Hypothesis / aims of study
Intermittent catheterisation (IC) is a technique for patients requiring bladder drainage, with hydrophilic-coated ICs offering advantages over uncoated catheters by reducing friction and enhancing comfort. Hydrophilic coatings, typically composed of polyvinylpyrrolidone (PVP), absorb water to create a lubricious surface. However, PVP can become mucoadhesive upon drying, potentially increasing friction during catheter withdrawal and leading to complications such as urethral microtrauma (1). To address these concerns, an alternative coating-free technology incorporating integrated amphiphilic surfactants (IAS) has been developed. This innovation provides hydrophilic properties without the drawbacks of hydrophilic PVP-based coatings.

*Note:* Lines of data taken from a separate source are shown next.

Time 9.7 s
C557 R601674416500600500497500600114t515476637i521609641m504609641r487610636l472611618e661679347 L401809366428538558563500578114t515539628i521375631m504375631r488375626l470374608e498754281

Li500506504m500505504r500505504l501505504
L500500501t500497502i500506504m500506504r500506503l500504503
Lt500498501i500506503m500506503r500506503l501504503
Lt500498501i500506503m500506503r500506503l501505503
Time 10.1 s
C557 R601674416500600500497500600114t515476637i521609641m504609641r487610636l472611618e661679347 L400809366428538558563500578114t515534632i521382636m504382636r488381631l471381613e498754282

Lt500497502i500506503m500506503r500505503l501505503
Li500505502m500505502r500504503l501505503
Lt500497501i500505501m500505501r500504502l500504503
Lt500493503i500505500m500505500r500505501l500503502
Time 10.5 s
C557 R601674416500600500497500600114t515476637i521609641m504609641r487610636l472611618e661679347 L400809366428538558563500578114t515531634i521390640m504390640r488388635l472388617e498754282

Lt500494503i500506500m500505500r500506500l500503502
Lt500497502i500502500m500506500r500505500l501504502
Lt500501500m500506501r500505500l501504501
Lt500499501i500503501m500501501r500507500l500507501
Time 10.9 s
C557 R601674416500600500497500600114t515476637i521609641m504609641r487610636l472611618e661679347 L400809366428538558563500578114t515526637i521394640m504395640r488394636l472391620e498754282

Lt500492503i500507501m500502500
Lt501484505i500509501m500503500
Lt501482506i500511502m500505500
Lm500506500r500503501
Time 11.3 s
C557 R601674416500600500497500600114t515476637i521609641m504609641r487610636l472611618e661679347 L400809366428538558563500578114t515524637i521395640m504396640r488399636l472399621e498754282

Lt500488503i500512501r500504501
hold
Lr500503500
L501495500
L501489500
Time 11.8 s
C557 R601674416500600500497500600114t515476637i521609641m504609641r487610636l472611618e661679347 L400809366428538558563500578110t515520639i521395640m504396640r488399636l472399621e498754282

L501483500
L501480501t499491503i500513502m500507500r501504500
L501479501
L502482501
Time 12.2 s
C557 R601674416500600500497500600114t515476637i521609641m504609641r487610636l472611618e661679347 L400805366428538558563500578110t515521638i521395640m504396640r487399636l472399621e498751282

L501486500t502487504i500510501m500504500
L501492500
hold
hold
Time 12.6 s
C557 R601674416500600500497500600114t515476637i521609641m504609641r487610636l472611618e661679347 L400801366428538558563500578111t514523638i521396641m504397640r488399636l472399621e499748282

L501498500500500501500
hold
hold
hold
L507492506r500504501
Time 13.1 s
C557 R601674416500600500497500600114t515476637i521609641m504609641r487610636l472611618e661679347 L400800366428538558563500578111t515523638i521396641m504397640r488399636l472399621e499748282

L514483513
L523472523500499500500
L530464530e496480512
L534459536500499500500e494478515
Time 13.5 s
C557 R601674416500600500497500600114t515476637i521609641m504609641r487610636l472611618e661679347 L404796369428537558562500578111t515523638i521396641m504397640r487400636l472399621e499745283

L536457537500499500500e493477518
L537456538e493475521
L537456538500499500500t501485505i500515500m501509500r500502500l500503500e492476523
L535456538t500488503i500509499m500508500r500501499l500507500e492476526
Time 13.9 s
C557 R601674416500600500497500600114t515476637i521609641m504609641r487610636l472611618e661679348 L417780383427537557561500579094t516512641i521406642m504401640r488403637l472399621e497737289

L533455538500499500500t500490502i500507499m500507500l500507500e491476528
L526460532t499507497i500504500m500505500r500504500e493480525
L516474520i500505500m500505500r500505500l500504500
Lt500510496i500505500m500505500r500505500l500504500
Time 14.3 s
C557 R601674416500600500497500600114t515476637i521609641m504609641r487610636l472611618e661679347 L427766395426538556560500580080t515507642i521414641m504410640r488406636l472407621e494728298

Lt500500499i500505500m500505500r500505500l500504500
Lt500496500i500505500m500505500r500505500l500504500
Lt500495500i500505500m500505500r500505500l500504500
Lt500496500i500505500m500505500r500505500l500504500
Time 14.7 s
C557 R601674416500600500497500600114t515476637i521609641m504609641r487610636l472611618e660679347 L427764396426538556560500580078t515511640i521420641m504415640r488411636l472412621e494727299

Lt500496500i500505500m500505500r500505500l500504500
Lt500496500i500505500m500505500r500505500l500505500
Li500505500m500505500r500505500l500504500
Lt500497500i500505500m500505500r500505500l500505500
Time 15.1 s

Existing methods for assessing IC performance often lack physiological relevance and provide no insight into the risk of urethral microtrauma. To overcome these limitations, this study employs an ex vivo porcine urethral model that more accurately simulates in vivo conditions. The primary aims of this research is to;
• Provide insights into the use of intermittent catheters and urethral microtrauma.
• Investigate the extent of urethral microtrauma associated with different types of ICs, comparing traditional hydrophilic-coated catheters with the novel IAS technology.
Study design, materials and methods
A comparative analysis was conducted using commercial hydrophilic PVP-coated ICs and IAS-based ICs. Ex vivo porcine urethral tissue was used to simulate physiological catheterisation conditions. The force required for catheter withdrawal was measured using a texture analyser to assess frictional resistance. Histological sections (4 µm thick) were prepared, and immunohistochemistry was performed using primary anti-E-Cadherin rabbit antibody (1/100 dilution) and secondary Goat anti-rabbit IgG Alexa Fluor 488 antibody. Fluorescence microscopy was then employed to evaluate potential damage to the transitional uroepithelial membrane post-catheterisation.
Results
After 120 seconds of catheter-tissue interaction (mimicking real-world use), fluorescence analysis revealed that hydrophilic PVP-coated Brand 1, Brand 2, and Brand 3 (microeyelets) exhibited uroepithelial damage levels of 3.30±0.23%, 3.52±0.74%, and 3.87±0.89%, respectively. In comparison, the IAS-based IC demonstrated a significantly lower fluorescence reduction of 5.73±1.66%.
Interpretation of results
As diminished fluorescence correlates with membrane damage, these preliminary results suggest that IAS-based ICs may exert less trauma on the urethral lining than their PVP-coated counterparts.